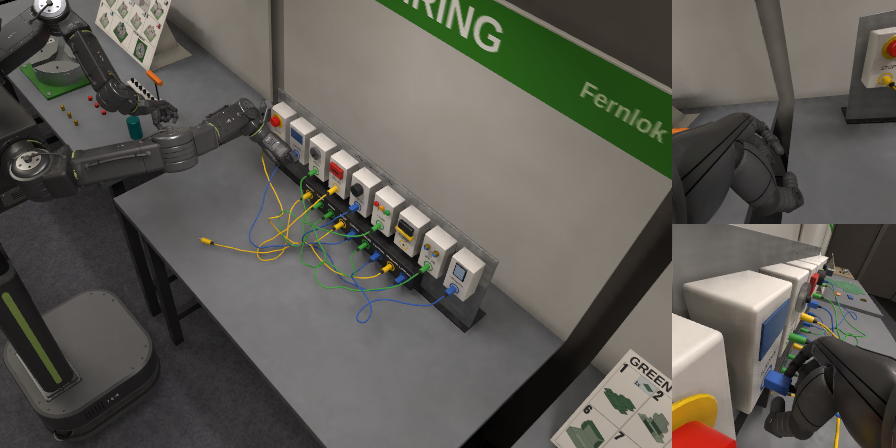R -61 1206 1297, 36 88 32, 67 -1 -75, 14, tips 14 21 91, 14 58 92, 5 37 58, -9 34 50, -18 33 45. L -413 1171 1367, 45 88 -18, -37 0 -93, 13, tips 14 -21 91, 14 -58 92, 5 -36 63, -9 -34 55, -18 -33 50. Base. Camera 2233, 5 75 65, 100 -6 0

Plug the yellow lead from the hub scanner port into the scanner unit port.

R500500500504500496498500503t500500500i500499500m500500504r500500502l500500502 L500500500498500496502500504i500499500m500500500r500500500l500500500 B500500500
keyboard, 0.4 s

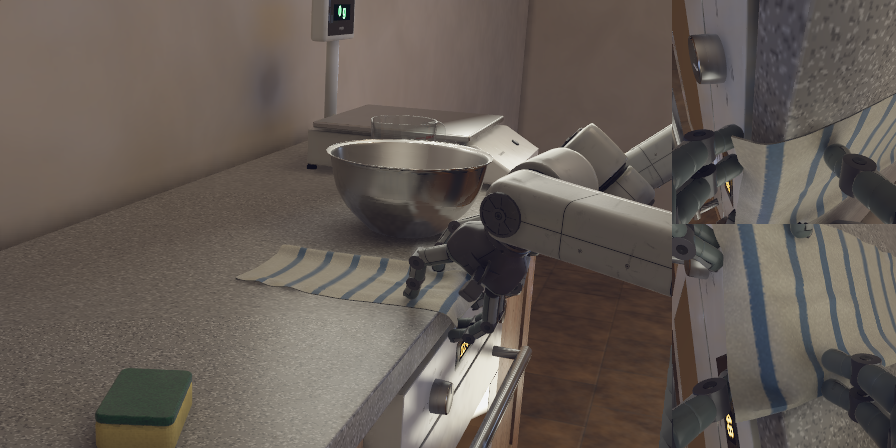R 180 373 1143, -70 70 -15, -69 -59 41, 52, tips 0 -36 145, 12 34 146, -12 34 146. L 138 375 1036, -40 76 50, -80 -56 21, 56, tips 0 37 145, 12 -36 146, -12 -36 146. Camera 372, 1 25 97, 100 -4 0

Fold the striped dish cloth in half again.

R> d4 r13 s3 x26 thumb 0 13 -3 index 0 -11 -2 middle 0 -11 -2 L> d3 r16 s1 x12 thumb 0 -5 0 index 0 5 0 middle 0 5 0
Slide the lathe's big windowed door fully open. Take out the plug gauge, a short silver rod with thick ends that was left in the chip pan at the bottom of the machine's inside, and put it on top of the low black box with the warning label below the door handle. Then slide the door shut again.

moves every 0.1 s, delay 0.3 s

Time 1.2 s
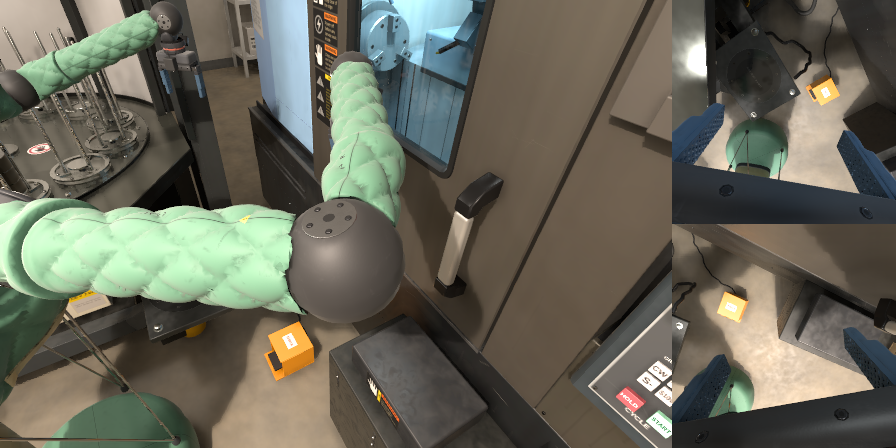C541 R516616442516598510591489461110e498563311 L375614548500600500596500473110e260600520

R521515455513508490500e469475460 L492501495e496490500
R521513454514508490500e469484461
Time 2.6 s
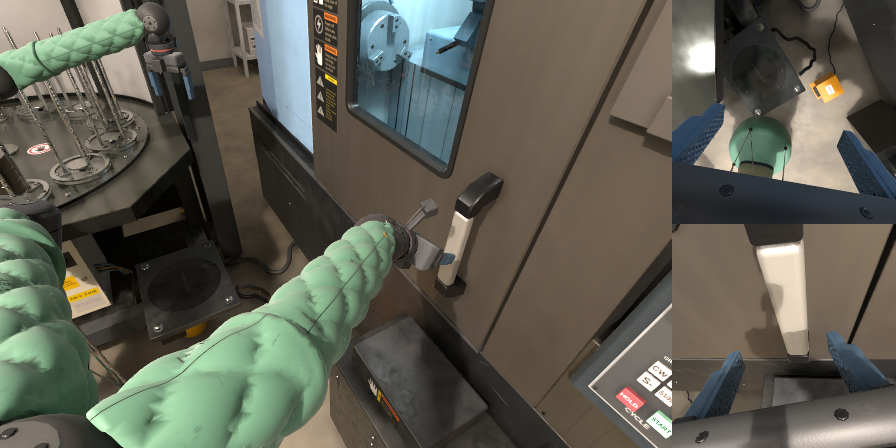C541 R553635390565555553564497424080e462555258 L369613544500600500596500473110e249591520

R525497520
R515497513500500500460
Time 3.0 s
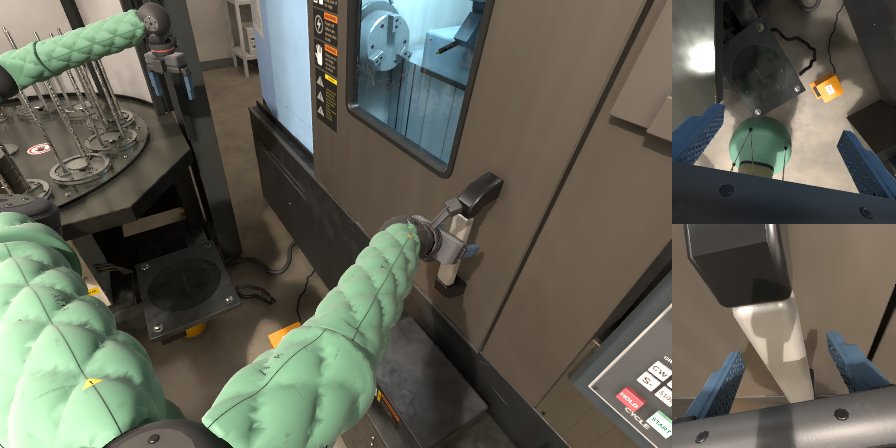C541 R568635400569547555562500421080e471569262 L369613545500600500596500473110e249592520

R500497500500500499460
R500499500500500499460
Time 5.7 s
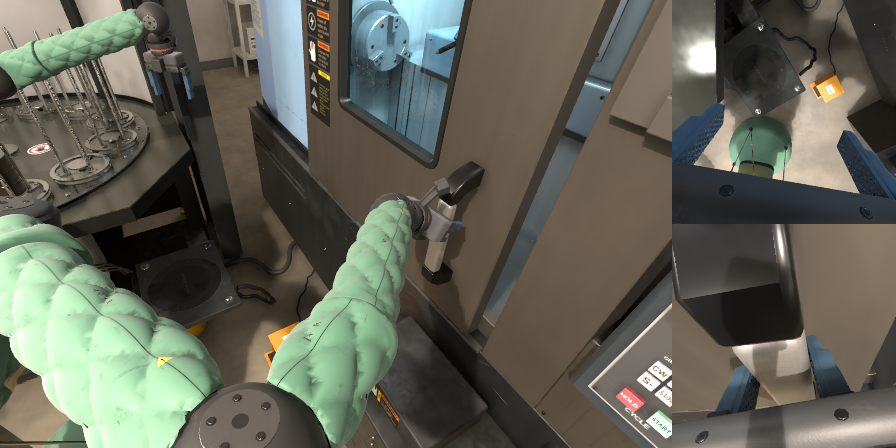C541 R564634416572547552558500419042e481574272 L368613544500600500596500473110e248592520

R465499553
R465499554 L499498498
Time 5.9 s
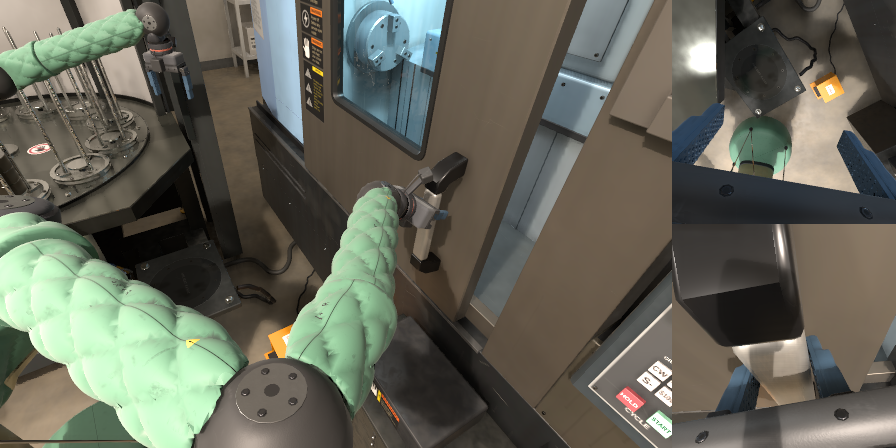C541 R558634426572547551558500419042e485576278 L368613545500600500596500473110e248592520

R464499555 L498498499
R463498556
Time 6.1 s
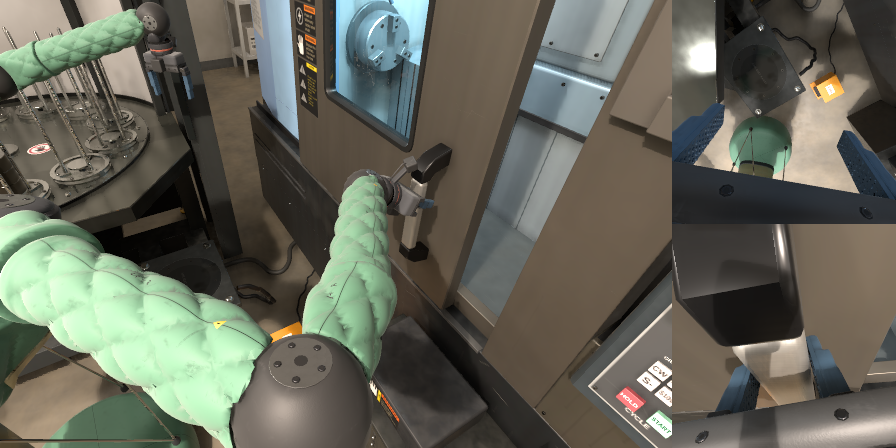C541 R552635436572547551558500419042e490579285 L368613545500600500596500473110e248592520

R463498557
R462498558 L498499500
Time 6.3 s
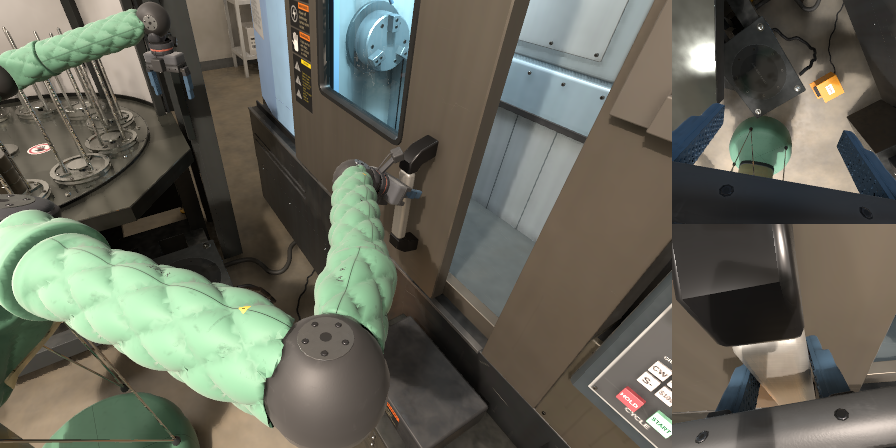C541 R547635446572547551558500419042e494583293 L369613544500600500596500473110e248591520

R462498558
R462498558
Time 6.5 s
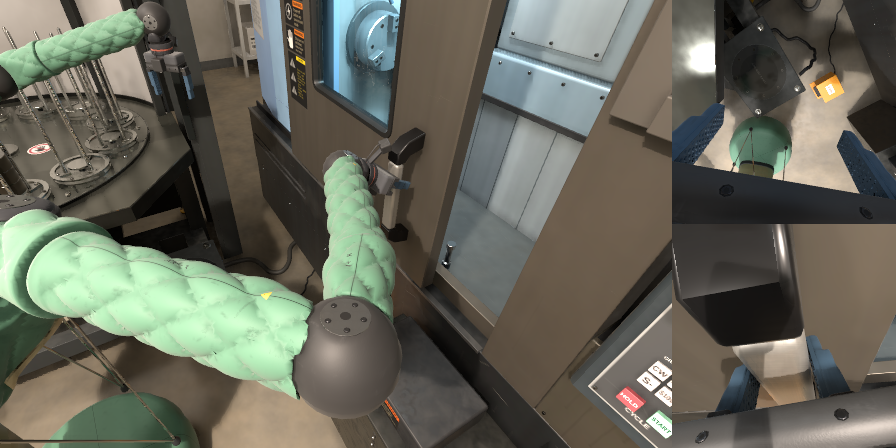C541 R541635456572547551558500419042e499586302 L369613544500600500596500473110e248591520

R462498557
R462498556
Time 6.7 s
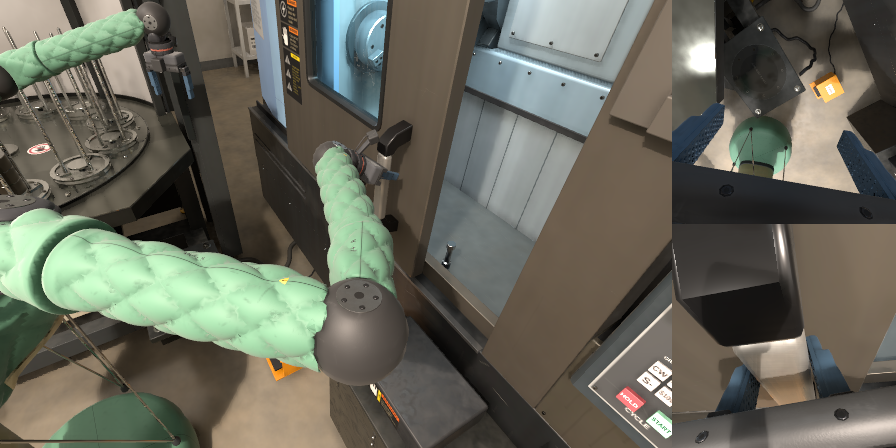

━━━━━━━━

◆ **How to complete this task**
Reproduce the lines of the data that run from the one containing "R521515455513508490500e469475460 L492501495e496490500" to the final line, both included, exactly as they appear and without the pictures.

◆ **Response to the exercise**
R521515455513508490500e469475460 L492501495e496490500
R521513454514508490500e469484461
Time 2.6 s
C541 R553635390565555553564497424080e462555258 L369613544500600500596500473110e249591520

R525497520
R515497513500500500460
Time 3.0 s
C541 R568635400569547555562500421080e471569262 L369613545500600500596500473110e249592520

R500497500500500499460
R500499500500500499460
Time 5.7 s
C541 R564634416572547552558500419042e481574272 L368613544500600500596500473110e248592520

R465499553
R465499554 L499498498
Time 5.9 s
C541 R558634426572547551558500419042e485576278 L368613545500600500596500473110e248592520

R464499555 L498498499
R463498556
Time 6.1 s
C541 R552635436572547551558500419042e490579285 L368613545500600500596500473110e248592520

R463498557
R462498558 L498499500
Time 6.3 s
C541 R547635446572547551558500419042e494583293 L369613544500600500596500473110e248591520

R462498558
R462498558
Time 6.5 s
C541 R541635456572547551558500419042e499586302 L369613544500600500596500473110e248591520

R462498557
R462498556
Time 6.7 s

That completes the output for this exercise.